What Your Office Space Says About Your Business

Modern Dining Table and Chair

There are a lot of different kinds of businesses, and as such, there are a lot of different kinds of workspaces. The way you organize your office says a lot about your company’s priorities.

Are you promoting creativity in your office space?

Does your workspace remind your clients that you’re a group of forward thinkers?

Office design influences your company’s culture, reflects your brand, and even has an impact on your overall productivity. Here are some common office design features and what they might be saying about you.

how office design shapes company culture

1: Cubicles

An offices divided neatly into cubicles conveys that structure, organization, and tradition are important. Employees are expected to separate into their individual workspaces and get their jobs done autonomously.

Cubicles are common for businesses that keep departments and business functions separate and distinct.

The downside of the cubicle culture is that it can feel controlling, stifle creativity, and create pushy micromanagers who never learn to be charismatic leaders.

what does your office design say about you?

2: Couches

Having a comfortable lounge area in your office is cozy and welcoming.

Some companies have a comfortable lounge instead of a formal waiting area for customers, which gives a homey feeling to your workspace as if you’ve invited your visitors into your home instead of your office.

Couches and recliners for employee sends a similar message – it’s like you’re saying “we’re all family here, so get comfortable.”

Then again, if you have a lounge area that nobody uses because they’re always at their desks, it’s just a waste of space. You may also notice that some employees are taking longer breaks and not giving their work tasks proper attention because you’re sending the wrong message.

modern office design is a reflection of company culture

3: Libraries

Ever noticed that doctors and lawyers almost always have packed bookshelves in their offices? That’s because being surrounded by academic books gives the impression of education and intellectualism.

Make your library more practical by making it a lending library for employee use. Stock your shelves with professional development books, how-to guides, and useful courses that ambitious team members can use to build their skills.

Books take up a lot of room, though, so small offices may not have the space to use for a library.

You might also find that employees “borrow” books without returning them, which makes for an expensive office decoration if you have to replace the missing volumes.

what do open worktables say about your company's priorities?

4: Open Worktables

Open workspaces are the exact opposite of cubicles.

When your team shares an open workspace instead of dividing into closed cubicles, they make eye contact. They collaborate. They create together.
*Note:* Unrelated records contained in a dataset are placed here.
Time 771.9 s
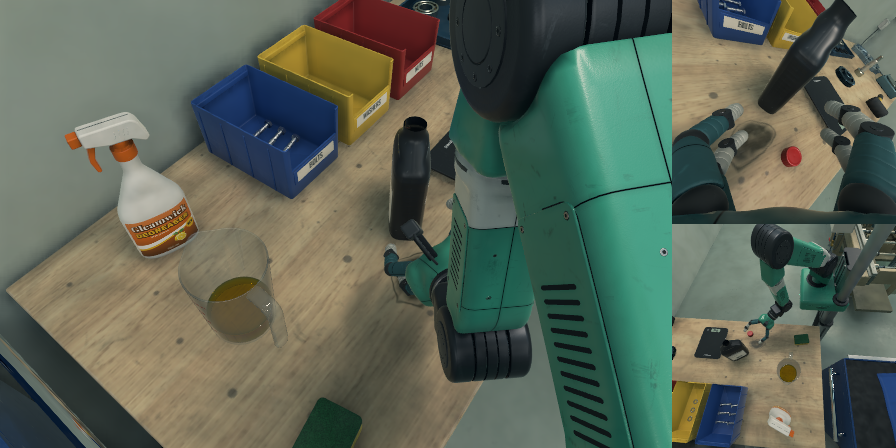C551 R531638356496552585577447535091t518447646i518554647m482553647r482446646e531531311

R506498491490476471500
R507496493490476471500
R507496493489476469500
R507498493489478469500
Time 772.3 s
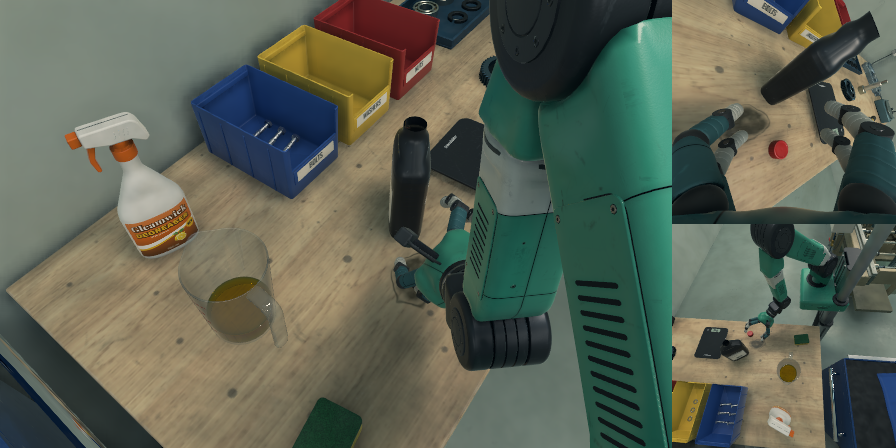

Many modern office spaces are moving towards open workspace design because it’s closer to the spunky startup culture in which people get things done without much regard for job description.

In companies that rely on a more rigid, top-down management structure, open workspaces can undermine the effectiveness of your leadership style. It can also be distracting for the types of employees who need regular supervision to be productive.

the tech in your office says a lot about company culture and priorities

5: Tech Tools

The types of tech that occupy space on your office floor send a clear message.

If your office is dominated by old school filing cabinets and those gigantic printer-copier-scanner-fax-machine combos, you’re reinforcing the cubicle culture.

On the other hand, populating your office with modern tech like new computers at workstations shows that you’re forward-thinking.

Imagine you’re shopping for a marketing agency to handle your digital campaign.

You visit one office that looks pretty much like every generic workplace you’ve ever seen, right down to the same laser printers  and clunky desktop computers you had at your first job. When you go into the meeting room, it’s a standard board room with a projector.

The next place you visit has nary a printer in sight. There’s a camera drone on one desk, and each employee has a sleek, modern laptop. Walking into the meeting room, you notice that they’re using a touchscreen display for their presentations, and the salesperson connects directly from their smartphone.

What might you think about each agency based on the tech they’re using?

Technology tools are expensive, and they become obsolete quickly. Stocking your office with snazzy tech that you’re never going to use is just an expensive waste, and letting it sit around until it’s irrelevant is even worse.

Use the technologies you need – just pay attention to the message they send, too.